It has been marred by conflict for decades and is a close Russian ally, with mercenaries from the Wagner Group helping fight rebel forces.
Critics have raised fears that cryptocurrencies such as Bitcoin could make it easier for criminals to launder money, and that they are environmentally damaging because they use so much electricity to generate.
The internet is required for one to use any cryptocurrency but in 2019, just 4% of people in CAR had access to the web, according to the WorldData website.
The country currently uses the French-backed CFA franc as its currency, along with most of the other former French colonies in Africa.
Some see the adoption of Bitcoin as an attempt to undermine the CFA, amid a contest for influence over the resource-rich country between Russia and France.
“The context, given the systemic corruption and a Russian partner facing international sanctions, does encourage suspicion,” French analyst Thierry Vircoulon told the AFP news agency.
In the capital, Bangui, the response was mixed.
According to Economist Yann Daworo, the move will make life easier, as transactions can be made with smartphones and it was easy to convert Bitcoin to any other currency.
“Businessmen will no longer have to walk around with suitcases of CFA francs that will have to be converted into dollars or any other currency to make purchases abroad,” he said.
He further argued that the CFA was not being used “to benefit Africa”. There are growing calls in several countries for the currency to be dropped by those who see it as a relic of the colonial era, enabling France to continue to exercise economic control.

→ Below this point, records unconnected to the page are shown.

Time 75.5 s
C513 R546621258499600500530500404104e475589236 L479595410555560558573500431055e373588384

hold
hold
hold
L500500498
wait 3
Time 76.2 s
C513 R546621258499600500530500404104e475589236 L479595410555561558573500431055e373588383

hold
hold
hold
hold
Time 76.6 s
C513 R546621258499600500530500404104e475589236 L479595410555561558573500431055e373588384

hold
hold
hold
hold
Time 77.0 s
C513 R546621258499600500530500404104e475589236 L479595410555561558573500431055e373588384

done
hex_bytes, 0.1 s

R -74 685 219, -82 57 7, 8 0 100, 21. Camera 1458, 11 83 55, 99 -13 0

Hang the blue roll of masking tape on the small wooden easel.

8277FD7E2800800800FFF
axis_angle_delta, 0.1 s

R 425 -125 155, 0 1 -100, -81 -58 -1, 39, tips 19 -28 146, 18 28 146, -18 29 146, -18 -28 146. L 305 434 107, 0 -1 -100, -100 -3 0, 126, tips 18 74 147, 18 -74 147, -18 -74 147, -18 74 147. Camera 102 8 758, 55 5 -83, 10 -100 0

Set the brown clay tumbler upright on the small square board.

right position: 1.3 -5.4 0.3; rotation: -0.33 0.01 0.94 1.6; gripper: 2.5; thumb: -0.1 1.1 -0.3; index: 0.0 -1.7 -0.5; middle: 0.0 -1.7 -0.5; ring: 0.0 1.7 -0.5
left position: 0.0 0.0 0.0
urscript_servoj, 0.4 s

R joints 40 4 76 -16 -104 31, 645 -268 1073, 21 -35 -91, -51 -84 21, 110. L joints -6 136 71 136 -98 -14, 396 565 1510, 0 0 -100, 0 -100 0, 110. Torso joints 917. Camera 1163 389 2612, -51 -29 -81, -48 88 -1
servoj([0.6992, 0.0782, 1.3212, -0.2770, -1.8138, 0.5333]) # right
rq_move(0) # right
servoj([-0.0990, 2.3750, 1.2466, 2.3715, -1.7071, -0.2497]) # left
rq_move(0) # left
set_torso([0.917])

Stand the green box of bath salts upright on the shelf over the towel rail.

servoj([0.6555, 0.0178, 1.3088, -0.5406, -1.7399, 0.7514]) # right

Separately, computer scientist Sydney Tickaya said he thought the adoption of the cryptocurrency was “premature” and “irresponsible”.
“Internet access is still very low in the country while Bitcoin depends entirely on the internet,” he said, adding that the CAR had more pressing issues such as security, education and access to drinking water.
The CAR has suffered from ongoing conflict since its independence in 1960.
In 2013, mainly Muslim rebels seized control of the largely Christian country. Self-defence militias were formed to fight back, leading to widespread massacres along religious lines.
After President Faustin-Archange Touadéra came to office in 2016, the country started shifting its strategic alliance from France towards Russia.